Activist Group Says They'll Continue to Fight Bills in Legislature
As local lawmakers consider two bills that some say target undocumented immigrants, the local activist group Voces de la Frontera is laying out its plan for 2016.
The group says their goal is to keep families together and immigrants safe. They say they will fight three bills proposed at the state capitol.
Assembly Bill 450 would require law enforcement to report undocumented immigrants charged with a crime to federal authorities. Republican John Spiros introduced bill 450 on Wednesday. He says it is supposed to put an end to sanctuary cities and make cities safer. Critics argue it could actually make it harder for police to do their jobs if people are afraid to call police for fear of being arrested. Spiros said at a public hearing Wednesday that the bill is not "anti-immigrant.
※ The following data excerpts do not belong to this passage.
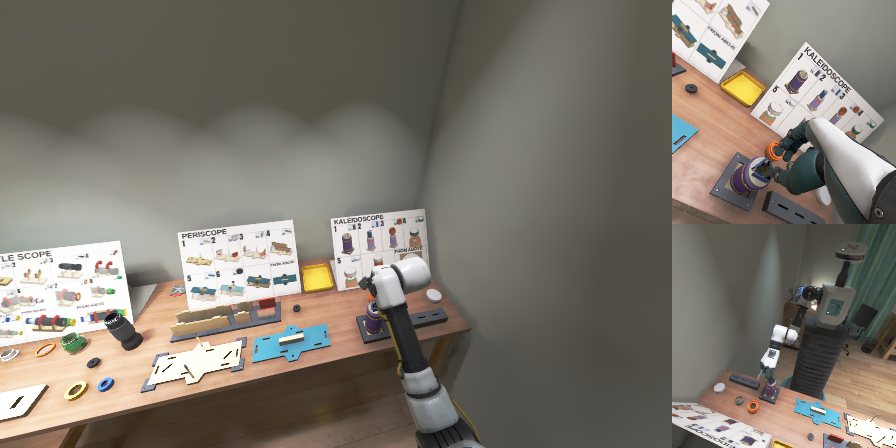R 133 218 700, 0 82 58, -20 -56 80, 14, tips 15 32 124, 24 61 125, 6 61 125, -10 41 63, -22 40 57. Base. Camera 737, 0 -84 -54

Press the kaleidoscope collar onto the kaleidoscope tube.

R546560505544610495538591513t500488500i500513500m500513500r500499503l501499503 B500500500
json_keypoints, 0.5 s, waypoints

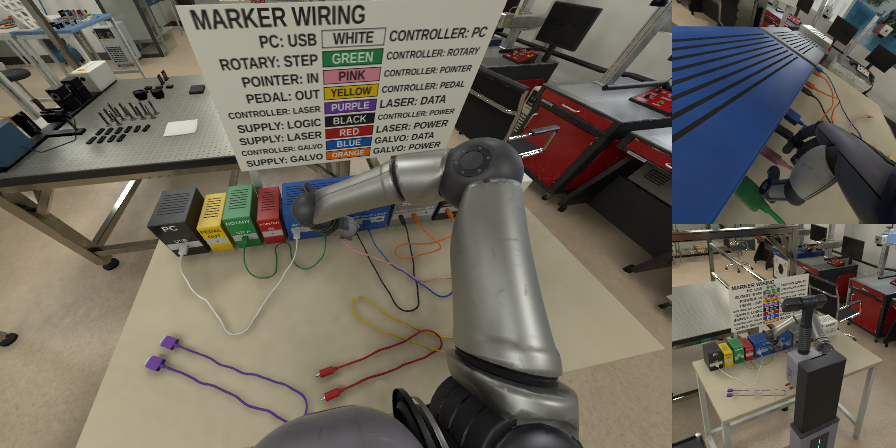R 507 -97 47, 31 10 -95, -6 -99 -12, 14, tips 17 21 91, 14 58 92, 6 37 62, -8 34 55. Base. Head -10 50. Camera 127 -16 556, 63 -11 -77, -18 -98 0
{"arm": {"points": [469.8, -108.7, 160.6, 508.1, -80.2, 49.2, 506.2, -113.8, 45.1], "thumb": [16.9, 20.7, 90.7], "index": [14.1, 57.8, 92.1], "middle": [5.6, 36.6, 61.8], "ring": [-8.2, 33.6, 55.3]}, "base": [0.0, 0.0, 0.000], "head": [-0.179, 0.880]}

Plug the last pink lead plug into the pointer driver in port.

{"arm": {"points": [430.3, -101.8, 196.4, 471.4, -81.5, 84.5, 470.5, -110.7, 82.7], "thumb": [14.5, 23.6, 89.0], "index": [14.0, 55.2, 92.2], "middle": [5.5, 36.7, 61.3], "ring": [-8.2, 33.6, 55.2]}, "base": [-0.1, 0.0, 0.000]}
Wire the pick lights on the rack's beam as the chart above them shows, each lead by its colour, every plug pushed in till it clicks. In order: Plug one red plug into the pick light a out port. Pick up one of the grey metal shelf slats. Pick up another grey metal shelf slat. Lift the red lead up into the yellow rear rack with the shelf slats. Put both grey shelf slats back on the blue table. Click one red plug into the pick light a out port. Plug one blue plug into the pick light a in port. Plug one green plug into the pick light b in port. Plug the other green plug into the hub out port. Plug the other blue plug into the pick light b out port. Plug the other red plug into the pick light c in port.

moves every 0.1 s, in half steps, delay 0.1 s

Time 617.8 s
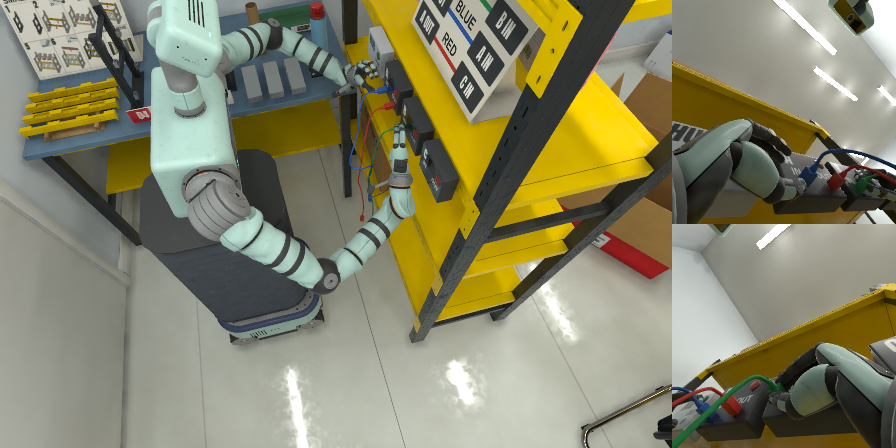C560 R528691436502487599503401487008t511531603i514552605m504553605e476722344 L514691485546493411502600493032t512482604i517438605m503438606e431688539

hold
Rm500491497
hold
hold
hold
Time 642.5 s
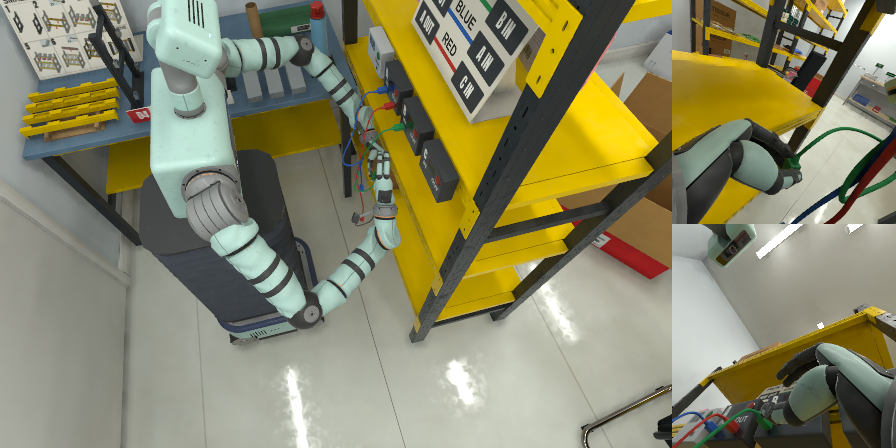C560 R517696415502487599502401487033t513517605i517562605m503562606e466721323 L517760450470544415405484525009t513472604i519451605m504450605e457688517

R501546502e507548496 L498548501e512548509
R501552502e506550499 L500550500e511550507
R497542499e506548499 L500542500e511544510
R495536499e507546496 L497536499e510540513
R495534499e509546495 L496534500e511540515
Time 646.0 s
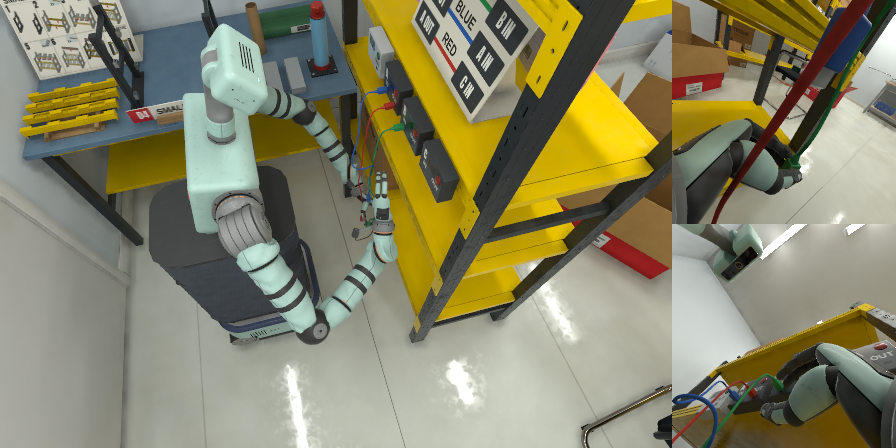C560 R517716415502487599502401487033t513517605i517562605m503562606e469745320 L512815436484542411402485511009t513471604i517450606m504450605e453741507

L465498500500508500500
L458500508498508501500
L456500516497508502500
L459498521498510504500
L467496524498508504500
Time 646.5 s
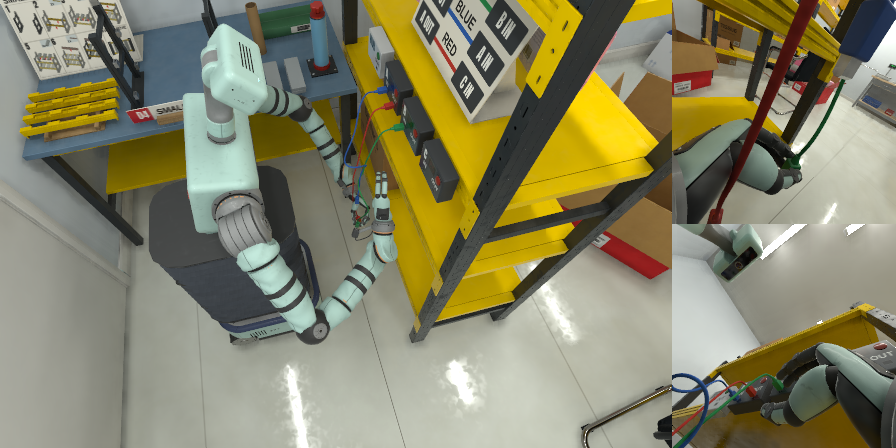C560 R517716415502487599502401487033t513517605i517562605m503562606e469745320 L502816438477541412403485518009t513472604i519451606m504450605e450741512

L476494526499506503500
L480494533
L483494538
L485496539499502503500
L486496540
Senate Bill 533 would block town and counties from issuing photo ID's. A public hearing for that bill is set for Tuesday afternoon at the Capitol. The group says they're also against a car-impound bill introduced by Representative Joe Sanfelippo.
At the assembly meeting held at the Ascension Lutheran Church in Milwaukee Saturday, talking about their struggle left some members in tears.
"He is a very strong man, and he said I know that strong men don't cry, but recounting how his wife had a very dangerous birth where he almost lost her and the baby..." said Christine Neumann-Ortiz, the Executive Director of Voces de la Frontera.
Neumann-Ortiz was translating an account at the assembly by Jose Flores. Flores and others at the assembly addressed the audience in Spanish. Flores explained an emotional story about a struggle he had where being undocumented him put his family in danger.
"After the operation she needed pain medication, and they were not able to get the pain medication because of him and her not having legal status in this country despite living here for over a decade," said Neumann-Ortiz as she continued to account Flores' story.
Flores has already gained national attention in the media, when he and his daughter, Leslie, confronted Governor Scott Walker on the campaign trail in July. Thirteen-year-old Leslie asked Walker why he was blocking DAPA and tearing her family apart.
Flores said Leslie is always with him in his fight.
"She knows what's going on. She knows I qualify for DAPA and DACA, daca and she fights for us and other immigrant people too," said Flores.
"The importance to continue in the struggle -- that's what he told his three-year-old and his eleven-year-old when he cried; that he felt that frustration to not be able to help his wife and his newborn baby. That this is why we fight," said Neumann-Ortiz.